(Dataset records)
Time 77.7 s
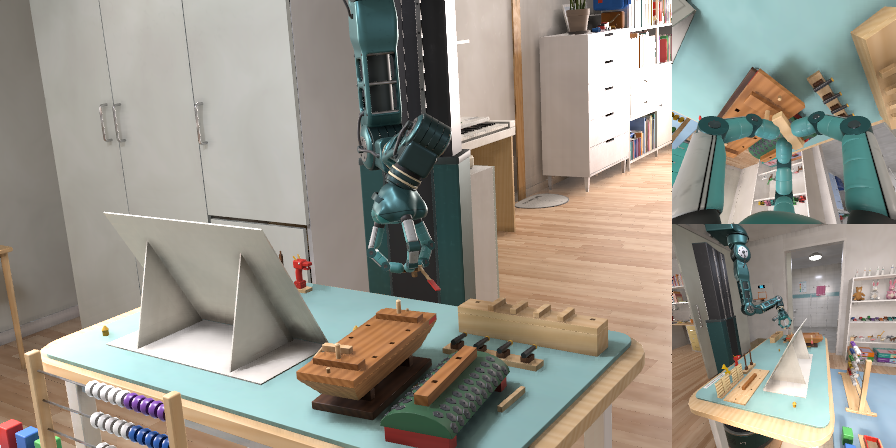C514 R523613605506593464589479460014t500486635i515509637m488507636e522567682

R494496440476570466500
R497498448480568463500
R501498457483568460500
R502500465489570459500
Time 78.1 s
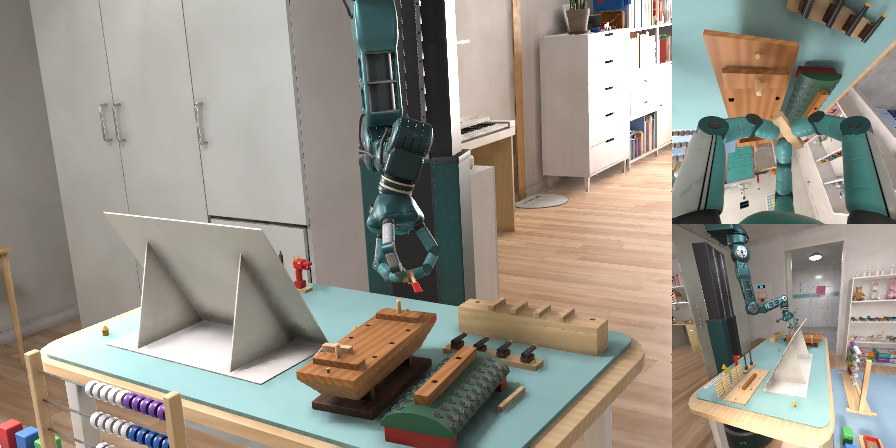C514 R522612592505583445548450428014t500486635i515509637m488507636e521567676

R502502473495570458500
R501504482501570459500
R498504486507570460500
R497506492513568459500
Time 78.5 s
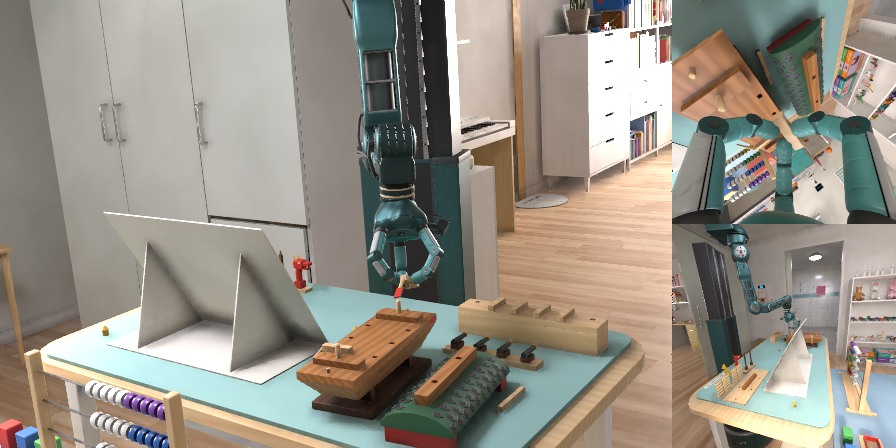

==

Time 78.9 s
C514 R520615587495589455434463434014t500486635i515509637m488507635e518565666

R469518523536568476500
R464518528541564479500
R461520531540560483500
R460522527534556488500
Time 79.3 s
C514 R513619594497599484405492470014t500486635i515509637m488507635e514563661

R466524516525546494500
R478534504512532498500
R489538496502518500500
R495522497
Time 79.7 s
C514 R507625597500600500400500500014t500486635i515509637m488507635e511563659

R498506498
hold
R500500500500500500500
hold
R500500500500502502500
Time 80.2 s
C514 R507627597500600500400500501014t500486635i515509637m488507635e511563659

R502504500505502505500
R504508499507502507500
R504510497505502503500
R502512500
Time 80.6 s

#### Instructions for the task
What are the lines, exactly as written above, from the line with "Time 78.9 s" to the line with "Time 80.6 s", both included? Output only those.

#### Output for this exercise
Time 78.9 s
C514 R520615587495589455434463434014t500486635i515509637m488507635e518565666

R469518523536568476500
R464518528541564479500
R461520531540560483500
R460522527534556488500
Time 79.3 s
C514 R513619594497599484405492470014t500486635i515509637m488507635e514563661

R466524516525546494500
R478534504512532498500
R489538496502518500500
R495522497
Time 79.7 s
C514 R507625597500600500400500500014t500486635i515509637m488507635e511563659

R498506498
hold
R500500500500500500500
hold
R500500500500502502500
Time 80.2 s
C514 R507627597500600500400500501014t500486635i515509637m488507635e511563659

R502504500505502505500
R504508499507502507500
R504510497505502503500
R502512500
Time 80.6 s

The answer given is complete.